Foreclosures Continue to Drop

CoreLogic reported that there were about 52,000 completed residential foreclosures in the United States in April 2013, down from about 62,000 in April 2012, for a year-over-year decrease of 16 percent.

CoreLogic reported on Thursday that there were about 52,000 completed residential foreclosures in the United States in April 2013, down from about 62,000 in April 2012, for a year-over-year decrease of 16 percent. On a month-over-month basis, completed foreclosures remained flat in April.

As of April 2013, according to the company, roughly 1.1 million U.S. homes were in some stage of foreclosure (the foreclosure inventory), compared to about 1.5 million in during the same month a year ago, for a drop of 24 percent. Compared with March 2013, the foreclosure inventory was down 2 percent. The current foreclosure inventory represented 2.8 percent of all homes with a mortgage, compared to 3.5 percent a year ago.

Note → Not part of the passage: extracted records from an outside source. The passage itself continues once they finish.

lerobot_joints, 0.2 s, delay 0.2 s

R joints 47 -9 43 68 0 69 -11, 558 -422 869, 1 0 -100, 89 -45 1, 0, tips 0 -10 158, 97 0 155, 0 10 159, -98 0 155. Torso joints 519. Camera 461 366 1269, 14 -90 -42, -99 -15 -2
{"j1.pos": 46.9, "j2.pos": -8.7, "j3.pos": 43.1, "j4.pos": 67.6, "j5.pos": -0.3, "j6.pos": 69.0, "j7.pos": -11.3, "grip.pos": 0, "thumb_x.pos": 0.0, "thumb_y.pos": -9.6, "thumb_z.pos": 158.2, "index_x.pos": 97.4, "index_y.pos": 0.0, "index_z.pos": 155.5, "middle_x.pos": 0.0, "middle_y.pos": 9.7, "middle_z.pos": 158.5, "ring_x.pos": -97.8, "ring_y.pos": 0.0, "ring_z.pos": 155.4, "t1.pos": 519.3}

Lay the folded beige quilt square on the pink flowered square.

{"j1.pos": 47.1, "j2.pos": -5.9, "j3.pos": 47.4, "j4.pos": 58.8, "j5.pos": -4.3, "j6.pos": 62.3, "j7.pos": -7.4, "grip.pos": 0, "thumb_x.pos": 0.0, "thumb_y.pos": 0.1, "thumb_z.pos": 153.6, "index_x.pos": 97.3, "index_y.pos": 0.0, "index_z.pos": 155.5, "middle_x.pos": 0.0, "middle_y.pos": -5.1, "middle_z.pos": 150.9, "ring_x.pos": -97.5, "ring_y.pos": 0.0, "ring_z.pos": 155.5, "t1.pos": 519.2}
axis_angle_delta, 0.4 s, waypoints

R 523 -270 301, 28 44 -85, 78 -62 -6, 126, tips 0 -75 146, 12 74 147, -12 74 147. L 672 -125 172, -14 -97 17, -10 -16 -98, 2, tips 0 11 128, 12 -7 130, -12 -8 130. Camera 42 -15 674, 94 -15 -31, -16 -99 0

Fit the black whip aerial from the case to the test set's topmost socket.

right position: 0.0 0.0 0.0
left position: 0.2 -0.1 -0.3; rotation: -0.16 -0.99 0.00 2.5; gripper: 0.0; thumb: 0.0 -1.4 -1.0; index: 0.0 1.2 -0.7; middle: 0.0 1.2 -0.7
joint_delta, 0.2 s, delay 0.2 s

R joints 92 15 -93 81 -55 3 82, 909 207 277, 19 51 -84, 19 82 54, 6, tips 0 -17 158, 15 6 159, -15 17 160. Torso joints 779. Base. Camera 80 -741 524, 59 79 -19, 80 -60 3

Completed foreclosures are an indication of the total number of homes actually lost to foreclosure. Before the housing market crash in 2007, completed foreclosures averaged 21,000 per month nationwide between 2000 and 2006 (a “normal” rate). Since the financial crisis began in September 2008, the monthly rate has been much higher, and all together since then there have been about 4.4 million completed foreclosures nationwide.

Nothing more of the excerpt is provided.